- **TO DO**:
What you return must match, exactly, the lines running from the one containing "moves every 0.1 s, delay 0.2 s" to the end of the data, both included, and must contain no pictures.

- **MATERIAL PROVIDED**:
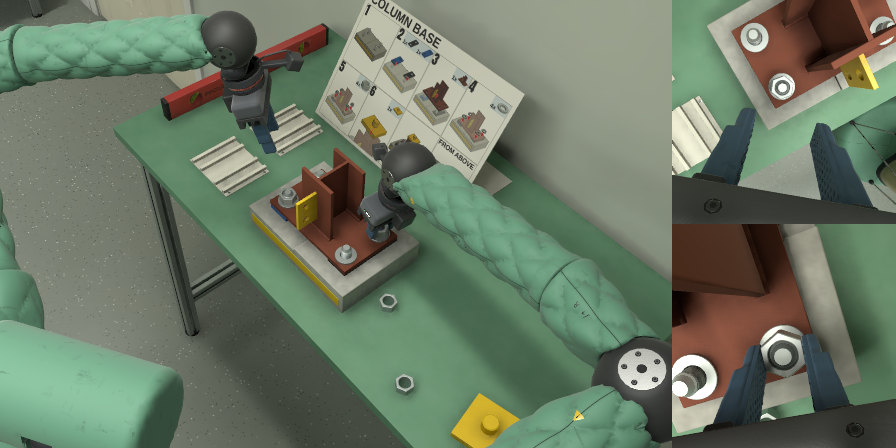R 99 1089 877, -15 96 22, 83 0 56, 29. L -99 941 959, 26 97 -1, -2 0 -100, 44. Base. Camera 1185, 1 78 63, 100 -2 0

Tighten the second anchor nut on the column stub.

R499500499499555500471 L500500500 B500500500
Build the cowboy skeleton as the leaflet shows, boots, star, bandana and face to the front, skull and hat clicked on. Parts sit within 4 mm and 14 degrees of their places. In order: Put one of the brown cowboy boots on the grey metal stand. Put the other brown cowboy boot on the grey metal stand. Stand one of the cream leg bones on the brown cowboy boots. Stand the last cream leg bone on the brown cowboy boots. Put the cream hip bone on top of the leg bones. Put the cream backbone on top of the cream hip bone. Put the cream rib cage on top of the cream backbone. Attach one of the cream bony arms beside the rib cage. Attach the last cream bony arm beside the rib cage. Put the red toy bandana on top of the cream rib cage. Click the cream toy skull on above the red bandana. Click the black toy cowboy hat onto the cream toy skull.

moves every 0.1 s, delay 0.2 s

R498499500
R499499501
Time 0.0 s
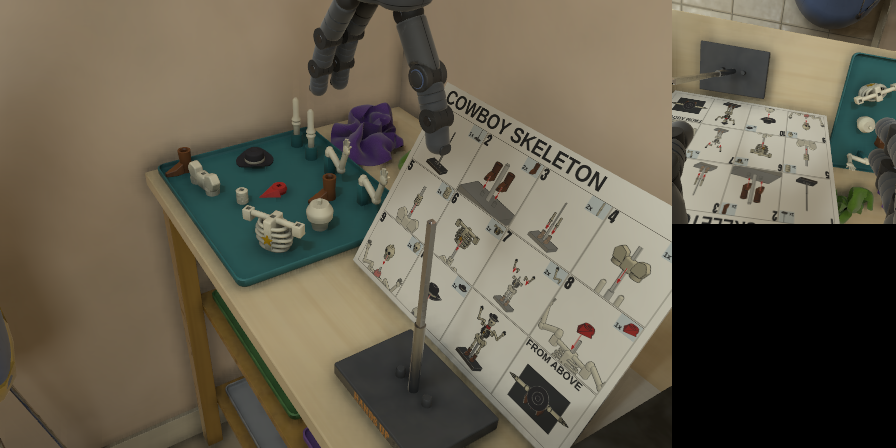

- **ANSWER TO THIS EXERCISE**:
moves every 0.1 s, delay 0.2 s

R498499500
R499499501
Time 0.0 s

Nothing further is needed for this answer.